Load data, heart.csv into a data frame named heartData.

Part 2: Preprocess, Clean the Data
In this data set there are some numerical features that are actually categorical variables. The features CHESTPAIN,THAL, and ECG features are all categorical features. The EXERCISE variable is an ordered categorical variable, and so it is a categorical variable. These variables need to be encoded as factors.

A) Convert CHESTPAIN,THAL, ECG, and EXERCISE features to factors.
   Recall that the function factor() can be used to accomplish that.
   Here is the code that converts CHESTPAIN to a factor:

   heartData$CHESTPAIN = factor(heartData$CHESTPAIN)

B) Logistic regression requires the target variable's value to be between 0 and 1 (both included). In this data set the target variable OUTPUT has values of 1 and 2. If you don't change them, the glm() method gives the following error:

In OUTPUT column replace 1 by 0 and 2 by 1.

Hint: ifelse

Part 3: Graphs

A) Plot the scatter plot of AGE by CHOL.

Question: Is there any relationship between age and cholestoral?

B) Plot the scatter plot of AGE by resting blood pressure (RESTBP).

Question: Is there any relationship between age and resting blood pressure?

C) Plot the scatter plot of AGE by maximum heart rate achieved(MAXHR)
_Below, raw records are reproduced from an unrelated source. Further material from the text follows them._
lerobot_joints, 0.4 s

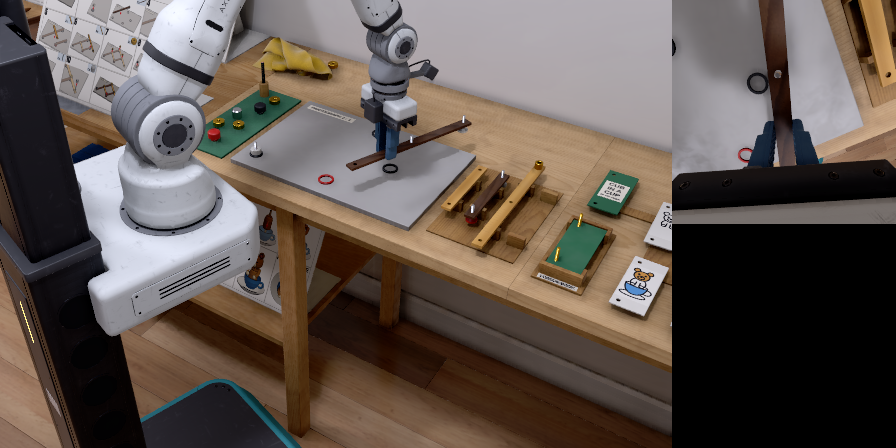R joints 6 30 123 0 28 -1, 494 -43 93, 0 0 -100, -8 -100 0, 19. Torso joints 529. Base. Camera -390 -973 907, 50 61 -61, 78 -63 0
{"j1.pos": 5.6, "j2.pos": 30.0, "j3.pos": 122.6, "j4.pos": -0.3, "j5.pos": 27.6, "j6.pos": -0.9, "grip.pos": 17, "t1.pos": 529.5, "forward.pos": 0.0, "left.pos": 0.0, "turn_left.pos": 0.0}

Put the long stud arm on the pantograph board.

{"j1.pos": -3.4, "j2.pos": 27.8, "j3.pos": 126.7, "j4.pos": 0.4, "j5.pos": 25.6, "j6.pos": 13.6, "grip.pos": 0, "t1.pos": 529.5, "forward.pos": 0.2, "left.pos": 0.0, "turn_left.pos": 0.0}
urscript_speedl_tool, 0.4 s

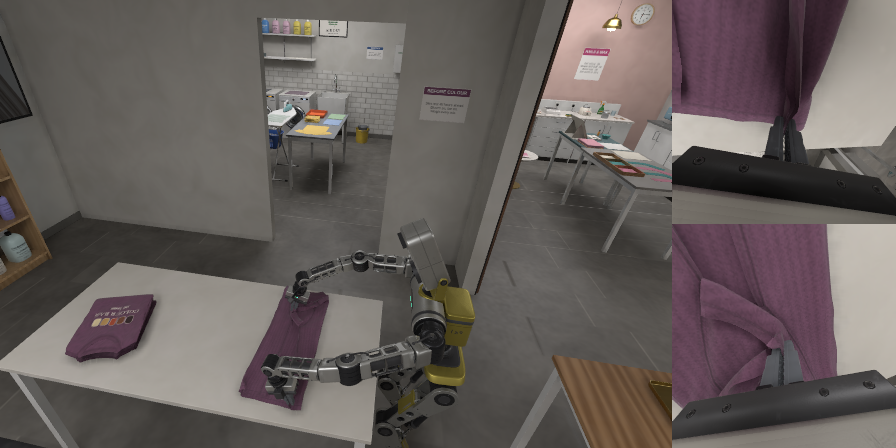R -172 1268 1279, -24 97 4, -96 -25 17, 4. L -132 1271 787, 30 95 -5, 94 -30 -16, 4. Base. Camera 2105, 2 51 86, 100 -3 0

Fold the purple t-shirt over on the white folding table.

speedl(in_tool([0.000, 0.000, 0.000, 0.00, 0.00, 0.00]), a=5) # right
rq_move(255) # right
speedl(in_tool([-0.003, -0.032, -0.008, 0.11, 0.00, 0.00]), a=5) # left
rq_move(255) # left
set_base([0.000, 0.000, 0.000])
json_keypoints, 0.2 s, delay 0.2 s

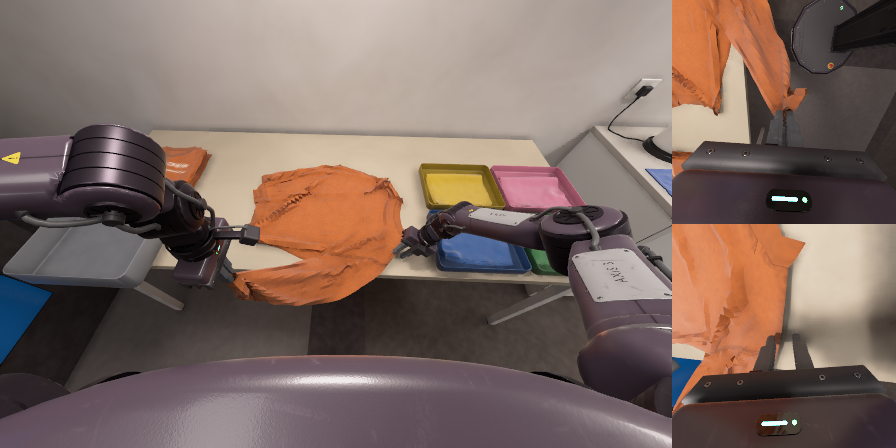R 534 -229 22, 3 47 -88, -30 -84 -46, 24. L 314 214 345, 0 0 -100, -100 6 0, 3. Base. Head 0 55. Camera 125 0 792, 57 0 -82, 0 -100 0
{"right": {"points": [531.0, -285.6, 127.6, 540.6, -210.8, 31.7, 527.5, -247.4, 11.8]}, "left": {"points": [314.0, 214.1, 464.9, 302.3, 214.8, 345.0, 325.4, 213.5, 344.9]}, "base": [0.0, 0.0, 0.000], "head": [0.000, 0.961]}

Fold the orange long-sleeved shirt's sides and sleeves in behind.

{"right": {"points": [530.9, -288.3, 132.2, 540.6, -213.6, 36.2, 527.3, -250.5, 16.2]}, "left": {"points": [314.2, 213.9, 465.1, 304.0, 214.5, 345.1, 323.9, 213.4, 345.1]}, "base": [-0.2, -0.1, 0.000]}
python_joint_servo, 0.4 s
Question: Is there any relationship between age and maximum heart rate achieved?

D) Plot the histogram of AGE.

Question: Is data left-skewed or right-skewed?

Part 4: Create Test and Training Data Frames

Split 80% of data for training and 20% for testing

Part 5: Build Logistic Regression Model

Build a model using glm() function with the parameter family=binomial(link="logit"). The formula for the glm() should have OUTPUT as the dependent variable and all other variables as the independent variables. In other words, we would like to regress OUTPUT on the remaining predictors.
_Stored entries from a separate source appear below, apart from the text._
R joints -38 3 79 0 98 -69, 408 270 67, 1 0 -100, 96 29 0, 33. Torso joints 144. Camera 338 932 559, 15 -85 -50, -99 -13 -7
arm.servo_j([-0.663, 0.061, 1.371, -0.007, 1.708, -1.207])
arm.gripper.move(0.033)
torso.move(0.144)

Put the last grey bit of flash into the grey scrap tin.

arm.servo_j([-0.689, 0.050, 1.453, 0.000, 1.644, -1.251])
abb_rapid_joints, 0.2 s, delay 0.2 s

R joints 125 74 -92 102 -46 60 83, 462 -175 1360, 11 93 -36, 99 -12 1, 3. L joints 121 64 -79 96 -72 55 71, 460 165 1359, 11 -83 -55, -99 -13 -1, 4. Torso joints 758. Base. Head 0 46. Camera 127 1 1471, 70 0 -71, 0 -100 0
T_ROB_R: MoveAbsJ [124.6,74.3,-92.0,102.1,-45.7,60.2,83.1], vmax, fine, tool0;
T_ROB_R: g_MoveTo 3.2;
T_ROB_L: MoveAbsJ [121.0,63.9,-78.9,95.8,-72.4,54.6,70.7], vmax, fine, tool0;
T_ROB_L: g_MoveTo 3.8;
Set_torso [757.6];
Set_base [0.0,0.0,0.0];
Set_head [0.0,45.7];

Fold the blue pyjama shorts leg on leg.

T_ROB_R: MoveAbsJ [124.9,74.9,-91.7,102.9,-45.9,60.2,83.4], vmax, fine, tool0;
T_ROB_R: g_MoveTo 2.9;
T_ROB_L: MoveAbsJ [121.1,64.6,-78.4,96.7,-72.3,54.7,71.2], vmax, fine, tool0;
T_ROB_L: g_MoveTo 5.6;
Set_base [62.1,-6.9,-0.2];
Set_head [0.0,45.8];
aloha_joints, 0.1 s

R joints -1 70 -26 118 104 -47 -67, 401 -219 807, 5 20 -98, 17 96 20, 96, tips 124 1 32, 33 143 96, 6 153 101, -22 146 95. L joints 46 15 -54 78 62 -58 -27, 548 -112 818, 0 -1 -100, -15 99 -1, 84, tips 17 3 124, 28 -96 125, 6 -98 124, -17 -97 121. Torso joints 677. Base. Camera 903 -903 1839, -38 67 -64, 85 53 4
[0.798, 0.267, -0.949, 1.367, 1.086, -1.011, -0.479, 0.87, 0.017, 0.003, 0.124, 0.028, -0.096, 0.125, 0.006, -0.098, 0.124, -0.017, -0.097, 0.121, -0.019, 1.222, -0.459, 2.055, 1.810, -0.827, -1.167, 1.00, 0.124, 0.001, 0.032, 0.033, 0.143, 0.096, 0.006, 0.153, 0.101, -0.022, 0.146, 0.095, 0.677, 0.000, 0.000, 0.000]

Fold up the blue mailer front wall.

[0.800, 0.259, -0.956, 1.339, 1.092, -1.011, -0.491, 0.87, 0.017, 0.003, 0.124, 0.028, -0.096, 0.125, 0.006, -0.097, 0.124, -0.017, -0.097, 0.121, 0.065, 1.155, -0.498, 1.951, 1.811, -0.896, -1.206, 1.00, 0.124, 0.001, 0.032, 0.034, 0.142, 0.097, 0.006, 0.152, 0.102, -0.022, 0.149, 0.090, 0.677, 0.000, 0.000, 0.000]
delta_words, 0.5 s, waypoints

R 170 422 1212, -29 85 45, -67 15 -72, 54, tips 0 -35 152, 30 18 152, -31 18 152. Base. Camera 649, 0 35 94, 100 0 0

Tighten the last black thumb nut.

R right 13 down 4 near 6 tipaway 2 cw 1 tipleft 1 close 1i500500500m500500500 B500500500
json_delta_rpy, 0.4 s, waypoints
Use summary() method to print the model result.
Question: Based on the output of the summary(), which variables seem to be the most important?

Hint: Refer to textbook pages 159-161.

Part 6: Make Predictions

Use predict() function to find the predictions of the model on the test data created in Part 3 above. Make sure that you are using the parameter type ="response" in predict() function.
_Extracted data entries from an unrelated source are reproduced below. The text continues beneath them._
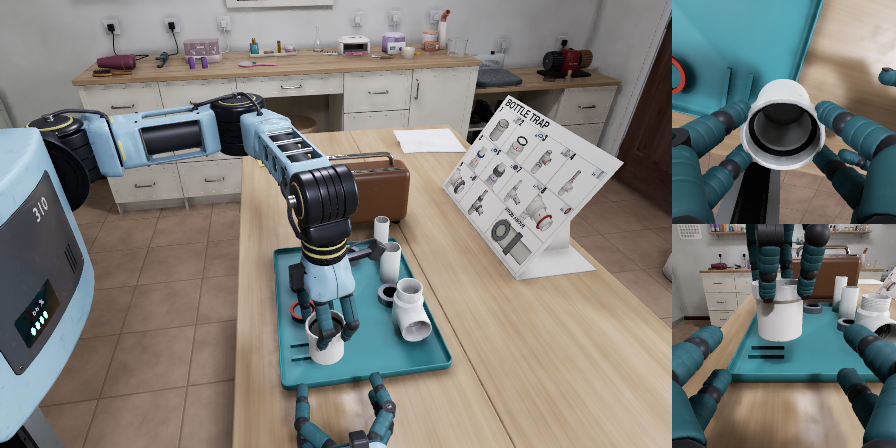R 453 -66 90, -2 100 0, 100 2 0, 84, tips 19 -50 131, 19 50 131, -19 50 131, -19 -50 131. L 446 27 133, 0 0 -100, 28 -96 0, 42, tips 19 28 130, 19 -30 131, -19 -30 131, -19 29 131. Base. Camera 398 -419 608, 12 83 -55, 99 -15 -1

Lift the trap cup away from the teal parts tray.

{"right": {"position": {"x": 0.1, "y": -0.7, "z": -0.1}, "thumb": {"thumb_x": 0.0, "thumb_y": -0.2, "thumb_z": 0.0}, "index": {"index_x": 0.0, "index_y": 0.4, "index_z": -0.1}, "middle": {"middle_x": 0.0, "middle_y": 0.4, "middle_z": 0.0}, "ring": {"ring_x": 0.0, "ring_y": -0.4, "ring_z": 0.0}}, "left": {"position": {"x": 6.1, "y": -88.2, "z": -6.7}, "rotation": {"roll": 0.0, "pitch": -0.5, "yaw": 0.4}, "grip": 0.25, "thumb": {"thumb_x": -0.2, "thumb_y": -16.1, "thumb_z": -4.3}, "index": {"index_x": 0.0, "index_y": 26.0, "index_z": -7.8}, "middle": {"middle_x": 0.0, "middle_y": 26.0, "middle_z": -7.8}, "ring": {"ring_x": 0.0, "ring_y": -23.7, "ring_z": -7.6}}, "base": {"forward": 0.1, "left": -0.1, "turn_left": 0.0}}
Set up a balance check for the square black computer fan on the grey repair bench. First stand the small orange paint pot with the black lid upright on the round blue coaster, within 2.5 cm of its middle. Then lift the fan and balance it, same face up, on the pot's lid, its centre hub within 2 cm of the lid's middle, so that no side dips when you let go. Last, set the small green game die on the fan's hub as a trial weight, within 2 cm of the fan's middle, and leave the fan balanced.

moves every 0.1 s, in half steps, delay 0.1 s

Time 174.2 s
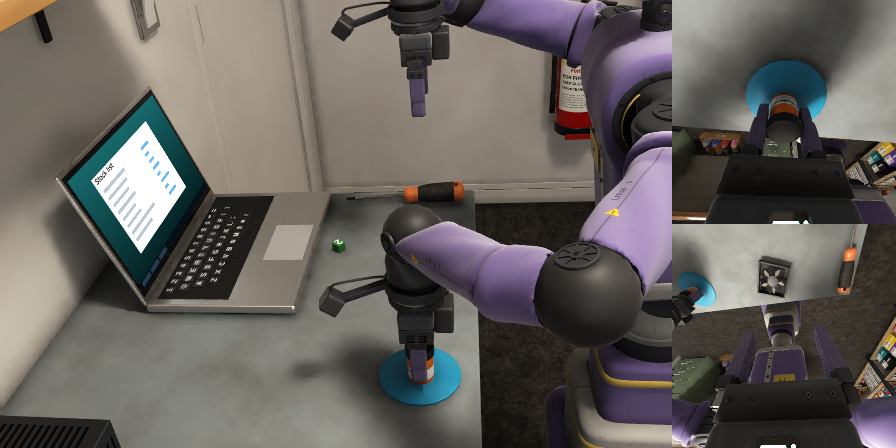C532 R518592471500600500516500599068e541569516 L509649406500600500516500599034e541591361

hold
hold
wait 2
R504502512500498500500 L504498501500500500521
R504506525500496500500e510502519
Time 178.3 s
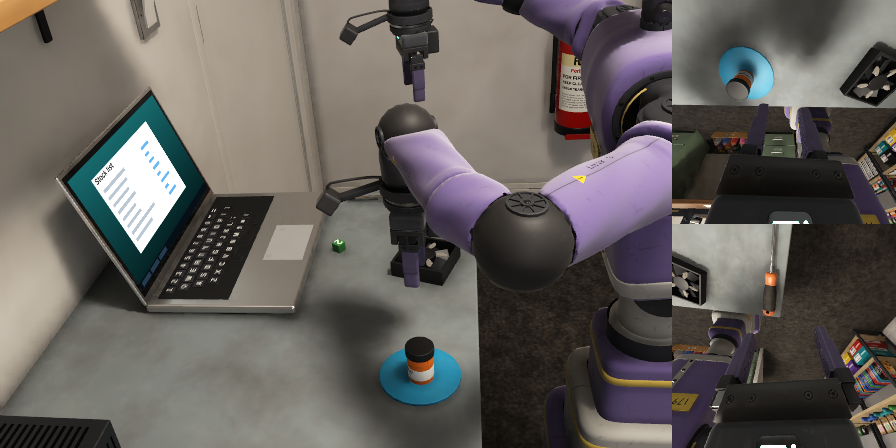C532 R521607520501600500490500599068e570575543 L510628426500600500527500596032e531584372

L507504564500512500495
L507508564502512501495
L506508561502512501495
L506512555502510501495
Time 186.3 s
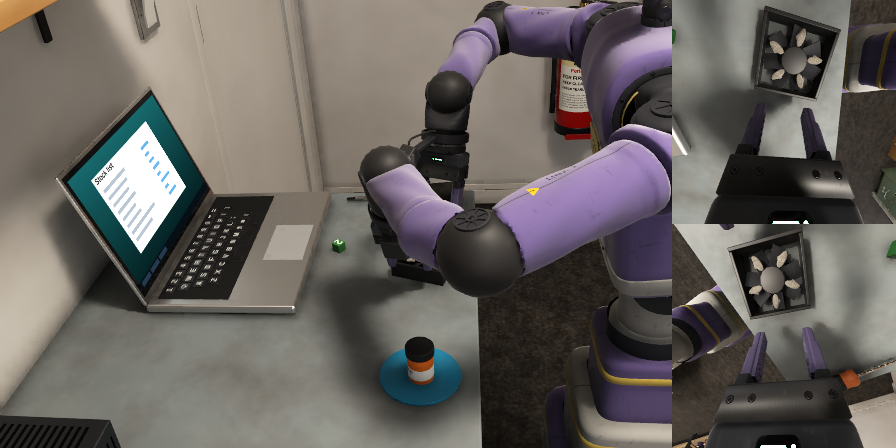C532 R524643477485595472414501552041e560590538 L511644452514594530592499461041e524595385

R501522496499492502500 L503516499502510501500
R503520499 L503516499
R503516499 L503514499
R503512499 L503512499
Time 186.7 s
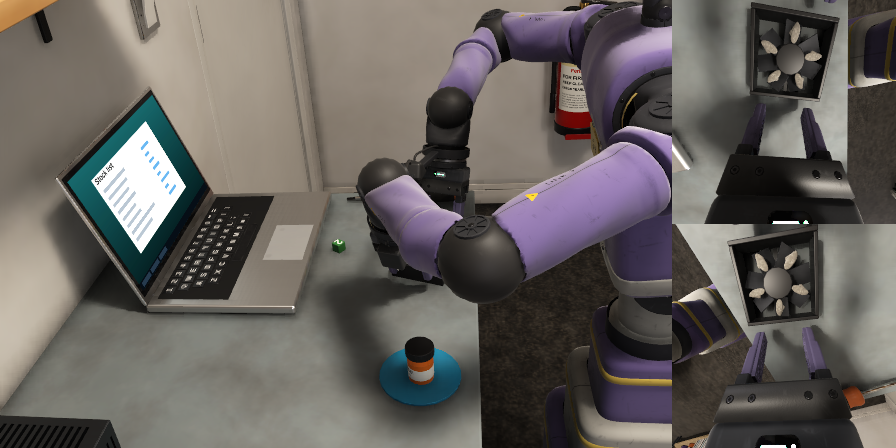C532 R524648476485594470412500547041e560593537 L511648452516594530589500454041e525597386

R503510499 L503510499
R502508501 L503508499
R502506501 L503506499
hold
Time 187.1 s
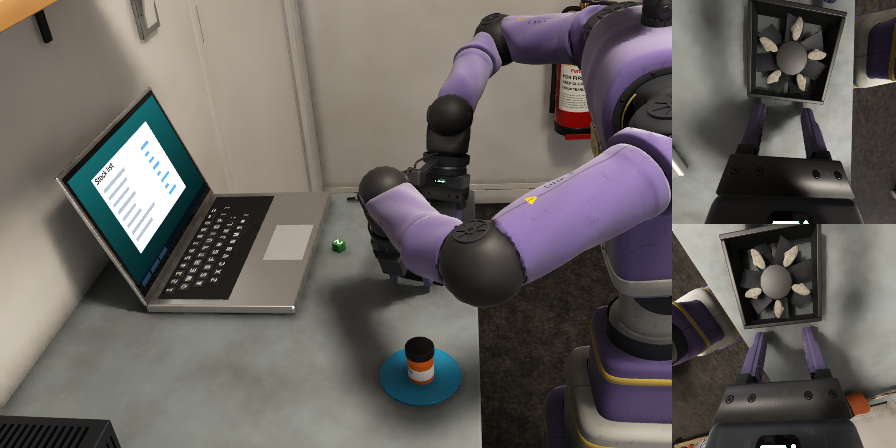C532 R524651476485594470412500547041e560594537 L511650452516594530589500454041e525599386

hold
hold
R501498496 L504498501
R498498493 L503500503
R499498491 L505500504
Hint: Check listing 7.10 in the textbook. Also, lecture notes have samples.

Part 7: Performance of the Model

A) Confusion Matrix: The output of the predict() function is the probability of the input belonging to class 1. We can perform binary classification by applying a threshold.

Use threshold of 0.5 for the output returned from the predict() function. In other words, get all values returned by the predict() function that are greater than 0.5. Then, apply the function as.numeric() to convert them(FALSE, TRUE) to 0 or 1 so that the table() function can be used to print prediction values vs real values.(This is required because OUTPUT column has 0 or 1 as the values.)


Check textbook page 164, listing 7.13.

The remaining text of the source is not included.